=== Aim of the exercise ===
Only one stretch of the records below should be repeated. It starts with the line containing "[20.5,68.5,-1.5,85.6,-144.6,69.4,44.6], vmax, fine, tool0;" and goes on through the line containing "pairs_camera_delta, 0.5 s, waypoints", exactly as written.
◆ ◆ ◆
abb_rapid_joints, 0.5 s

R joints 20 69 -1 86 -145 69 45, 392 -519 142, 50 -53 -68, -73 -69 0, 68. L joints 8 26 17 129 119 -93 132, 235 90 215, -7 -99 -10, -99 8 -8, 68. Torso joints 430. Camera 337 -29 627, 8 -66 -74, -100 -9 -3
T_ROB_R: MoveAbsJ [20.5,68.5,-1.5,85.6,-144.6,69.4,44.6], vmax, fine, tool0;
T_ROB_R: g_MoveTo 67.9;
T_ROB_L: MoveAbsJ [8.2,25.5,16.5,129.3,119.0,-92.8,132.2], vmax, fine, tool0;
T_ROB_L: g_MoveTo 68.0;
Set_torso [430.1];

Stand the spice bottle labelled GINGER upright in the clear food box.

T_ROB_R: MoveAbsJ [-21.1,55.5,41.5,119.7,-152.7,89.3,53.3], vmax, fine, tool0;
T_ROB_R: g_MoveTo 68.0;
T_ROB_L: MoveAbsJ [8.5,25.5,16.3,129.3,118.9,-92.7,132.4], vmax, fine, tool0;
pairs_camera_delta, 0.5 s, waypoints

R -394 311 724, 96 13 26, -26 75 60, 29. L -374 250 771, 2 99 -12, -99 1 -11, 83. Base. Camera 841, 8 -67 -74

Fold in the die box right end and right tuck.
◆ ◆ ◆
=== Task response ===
T_ROB_R: MoveAbsJ [20.5,68.5,-1.5,85.6,-144.6,69.4,44.6], vmax, fine, tool0;
T_ROB_R: g_MoveTo 67.9;
T_ROB_L: MoveAbsJ [8.2,25.5,16.5,129.3,119.0,-92.8,132.2], vmax, fine, tool0;
T_ROB_L: g_MoveTo 68.0;
Set_torso [430.1];

Stand the spice bottle labelled GINGER upright in the clear food box.

T_ROB_R: MoveAbsJ [-21.1,55.5,41.5,119.7,-152.7,89.3,53.3], vmax, fine, tool0;
T_ROB_R: g_MoveTo 68.0;
T_ROB_L: MoveAbsJ [8.5,25.5,16.3,129.3,118.9,-92.7,132.4], vmax, fine, tool0;
pairs_camera_delta, 0.5 s, waypoints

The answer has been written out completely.